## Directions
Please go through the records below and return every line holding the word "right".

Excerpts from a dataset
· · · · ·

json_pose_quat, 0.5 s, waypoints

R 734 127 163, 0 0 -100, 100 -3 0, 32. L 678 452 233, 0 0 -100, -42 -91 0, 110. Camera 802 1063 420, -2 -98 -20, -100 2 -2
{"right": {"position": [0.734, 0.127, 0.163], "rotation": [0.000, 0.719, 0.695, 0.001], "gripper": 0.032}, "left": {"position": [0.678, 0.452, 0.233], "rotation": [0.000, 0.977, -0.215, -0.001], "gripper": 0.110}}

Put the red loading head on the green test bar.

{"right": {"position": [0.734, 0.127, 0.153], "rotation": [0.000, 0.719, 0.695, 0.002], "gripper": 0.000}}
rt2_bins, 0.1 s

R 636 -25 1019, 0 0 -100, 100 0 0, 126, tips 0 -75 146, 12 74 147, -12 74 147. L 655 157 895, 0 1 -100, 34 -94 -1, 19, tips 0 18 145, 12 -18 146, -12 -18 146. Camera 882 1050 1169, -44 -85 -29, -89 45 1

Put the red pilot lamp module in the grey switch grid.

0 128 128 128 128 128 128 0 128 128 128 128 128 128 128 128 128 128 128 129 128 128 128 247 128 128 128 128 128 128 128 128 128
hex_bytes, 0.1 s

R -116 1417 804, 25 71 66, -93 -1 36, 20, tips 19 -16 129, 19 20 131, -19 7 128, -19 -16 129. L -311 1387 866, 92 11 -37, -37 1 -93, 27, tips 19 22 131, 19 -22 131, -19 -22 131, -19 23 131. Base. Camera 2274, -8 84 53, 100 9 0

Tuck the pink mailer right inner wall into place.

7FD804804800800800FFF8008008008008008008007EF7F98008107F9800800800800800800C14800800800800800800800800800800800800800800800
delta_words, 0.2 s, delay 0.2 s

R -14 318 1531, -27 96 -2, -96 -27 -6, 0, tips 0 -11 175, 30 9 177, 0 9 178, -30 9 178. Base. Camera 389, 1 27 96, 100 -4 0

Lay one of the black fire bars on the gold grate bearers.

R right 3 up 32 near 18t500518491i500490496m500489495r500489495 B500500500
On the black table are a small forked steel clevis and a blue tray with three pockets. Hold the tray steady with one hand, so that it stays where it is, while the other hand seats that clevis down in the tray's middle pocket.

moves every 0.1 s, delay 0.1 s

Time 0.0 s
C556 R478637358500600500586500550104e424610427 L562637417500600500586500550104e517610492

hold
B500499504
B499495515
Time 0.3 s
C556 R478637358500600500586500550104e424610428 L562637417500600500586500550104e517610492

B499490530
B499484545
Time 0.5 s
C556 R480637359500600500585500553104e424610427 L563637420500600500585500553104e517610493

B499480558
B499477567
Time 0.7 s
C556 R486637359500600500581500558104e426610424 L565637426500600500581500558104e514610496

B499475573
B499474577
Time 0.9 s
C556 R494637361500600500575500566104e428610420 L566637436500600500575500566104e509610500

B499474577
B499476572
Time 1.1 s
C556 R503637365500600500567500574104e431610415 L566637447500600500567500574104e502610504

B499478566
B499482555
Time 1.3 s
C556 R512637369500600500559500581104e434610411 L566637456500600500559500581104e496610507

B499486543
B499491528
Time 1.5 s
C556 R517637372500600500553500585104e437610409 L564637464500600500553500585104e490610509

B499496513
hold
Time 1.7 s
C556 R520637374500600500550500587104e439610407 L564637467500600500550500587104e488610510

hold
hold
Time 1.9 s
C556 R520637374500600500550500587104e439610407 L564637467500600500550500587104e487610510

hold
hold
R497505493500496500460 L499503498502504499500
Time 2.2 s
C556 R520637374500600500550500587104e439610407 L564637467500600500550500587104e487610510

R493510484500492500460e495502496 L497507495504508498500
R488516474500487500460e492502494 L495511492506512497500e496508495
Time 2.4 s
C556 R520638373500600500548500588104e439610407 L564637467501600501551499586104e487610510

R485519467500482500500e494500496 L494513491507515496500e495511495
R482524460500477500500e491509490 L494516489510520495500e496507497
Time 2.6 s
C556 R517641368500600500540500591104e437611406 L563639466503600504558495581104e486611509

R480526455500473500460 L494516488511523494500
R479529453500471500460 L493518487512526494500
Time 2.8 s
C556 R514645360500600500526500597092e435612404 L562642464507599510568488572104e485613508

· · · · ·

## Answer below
{"right": {"position": [0.734, 0.127, 0.163], "rotation": [0.000, 0.719, 0.695, 0.001], "gripper": 0.032}, "left": {"position": [0.678, 0.452, 0.233], "rotation": [0.000, 0.977, -0.215, -0.001], "gripper": 0.110}}
{"right": {"position": [0.734, 0.127, 0.153], "rotation": [0.000, 0.719, 0.695, 0.002], "gripper": 0.000}}
Tuck the pink mailer right inner wall into place.
R right 3 up 32 near 18t500518491i500490496m500489495r500489495 B500500500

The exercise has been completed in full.